Ultratech forced TJ into fighting one of their Mark 01 Fulgore battle cyborgs in a highly publicized exhibition bout to show off their new military technology. ARIA—the artificial intelligence mind behind Ultratech—wanted to prove that her machine was better than a human. TJ was ordered to throw the fight just in case, but he went into the ring filled with a rage that made him mighty, and he pounded that metal man into the floor. To punish him ARIA leaked the information about TJ’s cybernetic implants to the press. “We made him a champion,” she announced. “He’s nothing more than an Ultratech product.” TJ was stripped of his title belt and banned from boxing for life.
That night TJ cut the cybernetic implants from his arms, screaming in agony as he pulled the metal from his flesh. He staggered to the local hospital and got them to stitch him up. His arms healed up fast. Too fast. He realized that Ultratech had done something more to him when they’d put him on the operating table and cut him open. They’d messed with his DNA.
His flesh healed fast, but his soul took longer. Using the little money that he had left to himself he leased his old gym on the South Side and slowly started to fix it up. He named it the “Combo Gym” and started training young fighters. He put up an American flag out front to remind him of his dad.
One day a man came around asking about him. A guy with a strange accent. He told TJ that people had been watching him—a group called the Disavowed. Their goal was to utterly destroy Ultratech and they wanted to enlist him. The foreigner showed TJ information linking his former manager to Ultratech. The megacorp had been playing the fighter for years. They’d bankrupted him so that they could get him in their clutches and study him like a lab rat. And now the Disavowed was offering to help TJ get even.
TJ told them everything that he knew about his procedures, and every detail about the Ultratech facilities and the cybernetic labs where he’d been operated on and trained. He even gave them his bloodstained implants.

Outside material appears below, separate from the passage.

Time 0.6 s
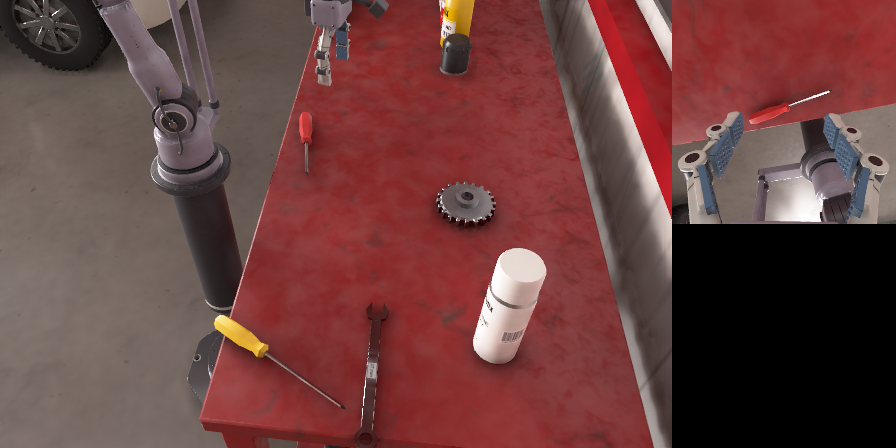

The Disavowed starting feeding TJ information, enabling him to track down Ultratech agents, like the assassin Sadira. After a while TJ and the spy Orchid became friends, and infiltrated Ultratech together. He joined her on another mission to South America and the headquarters of the Night Guard to meet its last surviving member—the monster hunter Maya—and the warrior-monk Jago. But then they were attacked by an Ultratech army of Fulgore and Riptor units. TJ was ready to go out swinging. And then, by some miracle, the army suddenly called off the attack and retreated.
The boxer had survived another round and will continue his training, hoping to live up to the nickname “Combo.”